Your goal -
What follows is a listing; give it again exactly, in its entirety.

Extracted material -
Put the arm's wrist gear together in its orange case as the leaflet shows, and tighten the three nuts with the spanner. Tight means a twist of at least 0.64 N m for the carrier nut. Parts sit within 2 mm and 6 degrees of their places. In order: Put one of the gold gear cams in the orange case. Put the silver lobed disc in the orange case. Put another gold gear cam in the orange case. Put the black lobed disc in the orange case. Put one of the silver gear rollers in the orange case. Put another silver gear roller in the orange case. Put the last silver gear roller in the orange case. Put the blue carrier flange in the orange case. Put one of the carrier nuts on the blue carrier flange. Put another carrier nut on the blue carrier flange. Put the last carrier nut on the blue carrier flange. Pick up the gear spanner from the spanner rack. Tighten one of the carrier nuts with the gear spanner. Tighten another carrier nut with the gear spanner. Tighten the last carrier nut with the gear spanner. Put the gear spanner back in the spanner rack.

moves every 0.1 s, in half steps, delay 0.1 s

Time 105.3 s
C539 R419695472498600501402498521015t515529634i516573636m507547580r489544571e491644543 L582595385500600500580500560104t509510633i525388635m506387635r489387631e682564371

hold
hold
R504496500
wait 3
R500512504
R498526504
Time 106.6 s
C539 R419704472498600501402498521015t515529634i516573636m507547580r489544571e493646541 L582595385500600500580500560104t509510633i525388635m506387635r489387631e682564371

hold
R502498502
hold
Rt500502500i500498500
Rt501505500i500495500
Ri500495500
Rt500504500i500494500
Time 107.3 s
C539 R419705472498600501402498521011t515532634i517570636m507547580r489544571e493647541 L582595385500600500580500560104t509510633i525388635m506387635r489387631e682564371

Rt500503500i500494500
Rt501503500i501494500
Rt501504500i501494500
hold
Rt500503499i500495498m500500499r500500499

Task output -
Put the arm's wrist gear together in its orange case as the leaflet shows, and tighten the three nuts with the spanner. Tight means a twist of at least 0.64 N m for the carrier nut. Parts sit within 2 mm and 6 degrees of their places. In order: Put one of the gold gear cams in the orange case. Put the silver lobed disc in the orange case. Put another gold gear cam in the orange case. Put the black lobed disc in the orange case. Put one of the silver gear rollers in the orange case. Put another silver gear roller in the orange case. Put the last silver gear roller in the orange case. Put the blue carrier flange in the orange case. Put one of the carrier nuts on the blue carrier flange. Put another carrier nut on the blue carrier flange. Put the last carrier nut on the blue carrier flange. Pick up the gear spanner from the spanner rack. Tighten one of the carrier nuts with the gear spanner. Tighten another carrier nut with the gear spanner. Tighten the last carrier nut with the gear spanner. Put the gear spanner back in the spanner rack.

moves every 0.1 s, in half steps, delay 0.1 s

Time 105.3 s
C539 R419695472498600501402498521015t515529634i516573636m507547580r489544571e491644543 L582595385500600500580500560104t509510633i525388635m506387635r489387631e682564371

hold
hold
R504496500
wait 3
R500512504
R498526504
Time 106.6 s
C539 R419704472498600501402498521015t515529634i516573636m507547580r489544571e493646541 L582595385500600500580500560104t509510633i525388635m506387635r489387631e682564371

hold
R502498502
hold
Rt500502500i500498500
Rt501505500i500495500
Ri500495500
Rt500504500i500494500
Time 107.3 s
C539 R419705472498600501402498521011t515532634i517570636m507547580r489544571e493647541 L582595385500600500580500560104t509510633i525388635m506387635r489387631e682564371

Rt500503500i500494500
Rt501503500i501494500
Rt501504500i501494500
hold
Rt500503499i500495498m500500499r500500499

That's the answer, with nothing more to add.